Nous oublions le vent de l’histoire, celui qui a poussé les agriculteurs à l’ère de la révolution industrielle puis cent ans plus tard à abandonner leurs terres pour rejoindre la ville : ces terres ont souvent été l’objet de boisements, forcément sous la forme de plantations ; celui qui a poussé à drainer les Landes et les boiser notamment avec le pin qui seul stabilisait les dunes.

 

Qu’attendons-nous du bois produit ?

Sommes-nous prêts à payer le juste prix et à faire tourner notre industrie, comme l’expérimentent les Allemands avec de petites scieries locales qui répondent à leurs besoins ? Ou préférons-nous acheter chez Ikea notre mobilier uniformisé ?

 

Qu’appelons-nous énergie verte ?

 

Nous ne voulons plus du nucléaire pourtant neutre en carbone, étendons à l’infini les champs d’éoliennes et les panneaux solaires sans savoir comment nous recyclerons tous ces objets et le béton enfoui dans la terre, et utilisons de plus en plus de bois pour nous chauffer, nous loger, puisqu’il est issu de la biomasse : oui, mais grand émetteur de CO2 en brûlant. L’énergie verte existe-t-elle ?

 

La conclusion à tirer est donc un peu différente de celle que voudraient le journaliste et les associations qui ont pris la parole. Certes, la vigilance est de rigueur et nombre de forestiers ont à réparer les erreurs commises lorsqu’ils ont préféré les plantations à l’aménagement des forêts en futaies irrégulières ou lorsqu’ils ont accepté de détruire des peuplements de feuillus pour les remplacer par des résineux en plantation monospécifique et à des altitudes périlleuses (épicéa, pin, douglas). Mais cette vigilance nous donne aussi une responsabilité en tant que ‘consommateurs’, celle d’être en cohérence dans nos paroles et nos actes. La forêt n’est pas appelée à devenir un cimetière, elle est à protéger et à vivifier et de manières variées.

 

Alexandra d’Harcourt

avec le concours d’Hubert Dulieu

 

PS : nous nous réjouissons d’apprendre que Fibois demande un droit de réponse à la chaîne de télévision France 5.

 

[1] La plupart des surfaces de coupes rases en résineux (épicéa entre autres) que montre le reportage sont sèches à cause des attaques de scolytes.

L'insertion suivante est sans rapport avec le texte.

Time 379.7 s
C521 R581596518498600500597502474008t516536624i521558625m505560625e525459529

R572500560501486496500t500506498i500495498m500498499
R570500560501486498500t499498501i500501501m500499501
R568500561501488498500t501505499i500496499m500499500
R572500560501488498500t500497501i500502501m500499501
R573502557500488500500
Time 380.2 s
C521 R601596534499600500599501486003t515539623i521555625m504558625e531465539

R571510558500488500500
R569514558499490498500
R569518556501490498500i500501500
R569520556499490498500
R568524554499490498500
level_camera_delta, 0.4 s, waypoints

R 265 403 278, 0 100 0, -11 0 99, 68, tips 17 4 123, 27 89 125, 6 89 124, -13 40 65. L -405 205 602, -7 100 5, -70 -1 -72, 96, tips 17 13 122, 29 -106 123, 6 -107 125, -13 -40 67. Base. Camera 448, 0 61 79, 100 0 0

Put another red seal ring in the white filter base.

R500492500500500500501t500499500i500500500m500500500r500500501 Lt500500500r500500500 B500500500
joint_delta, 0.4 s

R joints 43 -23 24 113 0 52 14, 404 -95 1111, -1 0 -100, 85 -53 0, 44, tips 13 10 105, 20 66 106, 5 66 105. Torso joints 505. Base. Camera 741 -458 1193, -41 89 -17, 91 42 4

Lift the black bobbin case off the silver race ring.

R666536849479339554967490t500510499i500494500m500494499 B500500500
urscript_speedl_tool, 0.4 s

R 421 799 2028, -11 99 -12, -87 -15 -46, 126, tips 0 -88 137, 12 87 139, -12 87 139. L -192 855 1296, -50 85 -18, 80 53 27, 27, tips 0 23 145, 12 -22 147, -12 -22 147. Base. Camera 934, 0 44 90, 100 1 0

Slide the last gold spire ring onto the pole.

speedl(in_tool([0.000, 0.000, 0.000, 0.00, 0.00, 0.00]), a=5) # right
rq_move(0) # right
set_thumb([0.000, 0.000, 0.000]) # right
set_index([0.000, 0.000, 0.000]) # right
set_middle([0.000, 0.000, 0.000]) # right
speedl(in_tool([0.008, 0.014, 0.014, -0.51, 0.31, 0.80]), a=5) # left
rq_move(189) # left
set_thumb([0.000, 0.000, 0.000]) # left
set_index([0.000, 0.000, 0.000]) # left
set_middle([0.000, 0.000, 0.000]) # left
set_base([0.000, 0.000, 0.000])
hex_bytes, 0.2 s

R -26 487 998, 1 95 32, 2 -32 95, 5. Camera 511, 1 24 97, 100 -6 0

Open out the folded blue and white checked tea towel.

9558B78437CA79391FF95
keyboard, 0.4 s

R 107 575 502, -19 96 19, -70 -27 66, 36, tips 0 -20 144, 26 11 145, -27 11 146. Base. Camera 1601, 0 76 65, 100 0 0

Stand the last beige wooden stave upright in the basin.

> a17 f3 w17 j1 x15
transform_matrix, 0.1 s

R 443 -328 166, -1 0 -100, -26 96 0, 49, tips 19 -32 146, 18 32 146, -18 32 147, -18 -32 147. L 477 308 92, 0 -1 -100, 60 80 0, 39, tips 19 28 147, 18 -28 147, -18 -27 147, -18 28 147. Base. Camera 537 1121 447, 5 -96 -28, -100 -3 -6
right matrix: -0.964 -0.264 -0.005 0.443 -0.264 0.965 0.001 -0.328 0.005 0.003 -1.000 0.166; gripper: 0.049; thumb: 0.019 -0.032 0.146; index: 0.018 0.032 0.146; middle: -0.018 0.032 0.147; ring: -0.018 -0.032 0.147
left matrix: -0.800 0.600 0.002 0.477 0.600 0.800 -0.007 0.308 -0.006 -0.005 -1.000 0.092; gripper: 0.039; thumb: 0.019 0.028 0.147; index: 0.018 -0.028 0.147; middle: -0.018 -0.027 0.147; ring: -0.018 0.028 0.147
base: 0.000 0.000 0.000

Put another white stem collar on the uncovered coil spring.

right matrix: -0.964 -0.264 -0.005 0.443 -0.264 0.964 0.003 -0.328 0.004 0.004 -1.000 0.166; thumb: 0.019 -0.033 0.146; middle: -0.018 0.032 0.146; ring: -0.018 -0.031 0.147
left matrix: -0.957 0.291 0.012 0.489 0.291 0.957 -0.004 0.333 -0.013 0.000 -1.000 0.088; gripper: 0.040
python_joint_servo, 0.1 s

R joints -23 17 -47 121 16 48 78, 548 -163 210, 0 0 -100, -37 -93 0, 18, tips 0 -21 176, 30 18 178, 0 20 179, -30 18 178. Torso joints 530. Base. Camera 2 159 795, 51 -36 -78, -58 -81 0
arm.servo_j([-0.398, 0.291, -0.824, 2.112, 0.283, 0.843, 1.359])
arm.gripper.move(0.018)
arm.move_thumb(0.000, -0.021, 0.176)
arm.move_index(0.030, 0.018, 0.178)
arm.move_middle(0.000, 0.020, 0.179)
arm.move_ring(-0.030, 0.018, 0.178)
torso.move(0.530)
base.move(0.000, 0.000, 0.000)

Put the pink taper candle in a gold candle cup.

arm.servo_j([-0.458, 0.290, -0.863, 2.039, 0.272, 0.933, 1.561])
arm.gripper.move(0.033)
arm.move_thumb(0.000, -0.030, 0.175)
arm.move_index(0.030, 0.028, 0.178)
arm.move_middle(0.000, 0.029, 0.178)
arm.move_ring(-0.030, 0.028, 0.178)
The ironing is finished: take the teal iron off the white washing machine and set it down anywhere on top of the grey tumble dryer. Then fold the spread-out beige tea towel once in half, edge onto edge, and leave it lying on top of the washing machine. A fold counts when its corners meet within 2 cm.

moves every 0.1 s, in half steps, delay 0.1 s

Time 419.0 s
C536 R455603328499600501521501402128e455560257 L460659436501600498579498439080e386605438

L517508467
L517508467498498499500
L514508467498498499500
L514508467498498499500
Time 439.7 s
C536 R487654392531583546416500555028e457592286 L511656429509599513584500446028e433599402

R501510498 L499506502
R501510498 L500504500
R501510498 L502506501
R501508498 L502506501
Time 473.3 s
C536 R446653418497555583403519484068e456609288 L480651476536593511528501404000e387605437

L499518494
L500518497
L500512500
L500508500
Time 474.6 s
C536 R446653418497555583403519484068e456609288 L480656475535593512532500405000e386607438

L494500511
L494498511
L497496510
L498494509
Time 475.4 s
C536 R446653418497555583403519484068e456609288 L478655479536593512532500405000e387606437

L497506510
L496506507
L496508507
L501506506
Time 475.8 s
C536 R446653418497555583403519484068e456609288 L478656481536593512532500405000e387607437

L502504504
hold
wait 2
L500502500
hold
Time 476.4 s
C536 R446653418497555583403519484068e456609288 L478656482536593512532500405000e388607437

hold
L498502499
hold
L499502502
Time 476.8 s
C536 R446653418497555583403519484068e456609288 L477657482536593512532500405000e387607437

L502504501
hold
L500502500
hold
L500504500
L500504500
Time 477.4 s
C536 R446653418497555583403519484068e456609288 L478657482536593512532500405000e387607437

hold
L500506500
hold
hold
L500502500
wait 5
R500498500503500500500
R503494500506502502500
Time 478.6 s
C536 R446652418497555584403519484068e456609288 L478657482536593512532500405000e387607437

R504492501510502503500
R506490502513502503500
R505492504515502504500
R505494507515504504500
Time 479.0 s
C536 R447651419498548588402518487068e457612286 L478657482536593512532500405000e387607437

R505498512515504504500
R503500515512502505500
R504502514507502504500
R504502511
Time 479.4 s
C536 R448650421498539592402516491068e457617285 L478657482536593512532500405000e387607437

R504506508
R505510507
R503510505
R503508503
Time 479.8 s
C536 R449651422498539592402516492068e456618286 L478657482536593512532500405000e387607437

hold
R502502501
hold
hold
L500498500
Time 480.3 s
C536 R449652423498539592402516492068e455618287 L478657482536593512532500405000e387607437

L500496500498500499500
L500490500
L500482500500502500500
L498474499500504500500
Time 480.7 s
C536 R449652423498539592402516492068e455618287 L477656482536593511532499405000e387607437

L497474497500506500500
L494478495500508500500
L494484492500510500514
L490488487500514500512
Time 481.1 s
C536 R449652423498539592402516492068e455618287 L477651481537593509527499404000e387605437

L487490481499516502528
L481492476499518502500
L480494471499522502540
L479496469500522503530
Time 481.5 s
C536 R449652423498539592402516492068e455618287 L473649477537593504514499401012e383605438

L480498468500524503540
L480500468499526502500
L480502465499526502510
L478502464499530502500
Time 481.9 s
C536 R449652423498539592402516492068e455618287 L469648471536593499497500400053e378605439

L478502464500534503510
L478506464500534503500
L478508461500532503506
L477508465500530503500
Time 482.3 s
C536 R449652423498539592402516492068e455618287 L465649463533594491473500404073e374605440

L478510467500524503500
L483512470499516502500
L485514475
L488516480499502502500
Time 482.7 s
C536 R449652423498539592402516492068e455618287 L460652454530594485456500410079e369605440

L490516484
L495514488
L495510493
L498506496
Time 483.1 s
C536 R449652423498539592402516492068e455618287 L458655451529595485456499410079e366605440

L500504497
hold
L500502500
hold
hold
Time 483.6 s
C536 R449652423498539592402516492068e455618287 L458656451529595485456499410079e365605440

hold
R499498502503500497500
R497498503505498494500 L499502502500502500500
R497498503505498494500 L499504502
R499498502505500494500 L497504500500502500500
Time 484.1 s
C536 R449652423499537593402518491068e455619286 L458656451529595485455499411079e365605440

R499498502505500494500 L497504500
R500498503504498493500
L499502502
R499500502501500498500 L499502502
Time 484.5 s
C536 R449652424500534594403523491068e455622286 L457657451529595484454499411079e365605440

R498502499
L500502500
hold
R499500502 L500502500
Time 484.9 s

[2] Il y a une limite technologique à la préparation de granulés uniquement composés de bois résineux secs : les granulés ne tiennent ensemble que si l’on incorpore une proportion de bois vert ; par ailleurs, les granulés de résineux ont une qualité supérieure à celle des granulés provenant de feuillus, cela devrait ralentir ou supprimer les coupes rases de feuillus destinés à cet emploi.

Le bois-énergie peut être constitué par des plaquettes forestières mais il n’en est pas question dans le reportage car elles ne sont utilisées que par les installations de chauffage collectif (université de Besançon par exemple) ou par l’industrie.

[3] La production d’électricité dans cette centrale nécessite 7,5 millions de tonnes de bois par an et les émanations de CO2 seraient absorbées par les arbres plantés alentours…

[4] Il vaudrait mieux parler de ‘nouvelles maladies à champignons véhiculées par les insectes’.